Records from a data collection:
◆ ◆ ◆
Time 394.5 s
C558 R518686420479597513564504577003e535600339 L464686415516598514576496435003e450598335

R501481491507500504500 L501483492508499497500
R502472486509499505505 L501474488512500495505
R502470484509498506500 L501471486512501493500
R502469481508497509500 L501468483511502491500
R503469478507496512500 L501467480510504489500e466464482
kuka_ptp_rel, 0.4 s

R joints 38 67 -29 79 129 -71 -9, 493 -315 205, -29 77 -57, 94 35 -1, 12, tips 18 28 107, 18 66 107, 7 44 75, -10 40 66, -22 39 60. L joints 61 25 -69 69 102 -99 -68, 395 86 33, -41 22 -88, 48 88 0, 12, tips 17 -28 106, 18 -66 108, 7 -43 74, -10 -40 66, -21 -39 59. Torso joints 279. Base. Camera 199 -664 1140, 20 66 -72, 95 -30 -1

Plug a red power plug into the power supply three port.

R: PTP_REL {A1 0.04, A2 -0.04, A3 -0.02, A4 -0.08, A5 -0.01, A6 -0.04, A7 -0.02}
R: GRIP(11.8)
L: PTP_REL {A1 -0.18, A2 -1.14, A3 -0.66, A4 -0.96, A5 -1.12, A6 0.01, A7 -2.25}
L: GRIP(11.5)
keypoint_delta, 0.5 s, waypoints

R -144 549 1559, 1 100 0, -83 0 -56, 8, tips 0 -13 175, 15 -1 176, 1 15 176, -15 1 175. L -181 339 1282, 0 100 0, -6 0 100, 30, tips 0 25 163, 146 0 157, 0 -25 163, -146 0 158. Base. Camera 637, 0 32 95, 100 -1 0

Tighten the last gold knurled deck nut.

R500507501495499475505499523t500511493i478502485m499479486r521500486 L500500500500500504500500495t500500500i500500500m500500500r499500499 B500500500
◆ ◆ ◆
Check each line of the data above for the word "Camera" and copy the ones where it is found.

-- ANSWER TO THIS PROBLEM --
R joints 38 67 -29 79 129 -71 -9, 493 -315 205, -29 77 -57, 94 35 -1, 12, tips 18 28 107, 18 66 107, 7 44 75, -10 40 66, -22 39 60. L joints 61 25 -69 69 102 -99 -68, 395 86 33, -41 22 -88, 48 88 0, 12, tips 17 -28 106, 18 -66 108, 7 -43 74, -10 -40 66, -21 -39 59. Torso joints 279. Base. Camera 199 -664 1140, 20 66 -72, 95 -30 -1
R -144 549 1559, 1 100 0, -83 0 -56, 8, tips 0 -13 175, 15 -1 176, 1 15 176, -15 1 175. L -181 339 1282, 0 100 0, -6 0 100, 30, tips 0 25 163, 146 0 157, 0 -25 163, -146 0 158. Base. Camera 637, 0 32 95, 100 -1 0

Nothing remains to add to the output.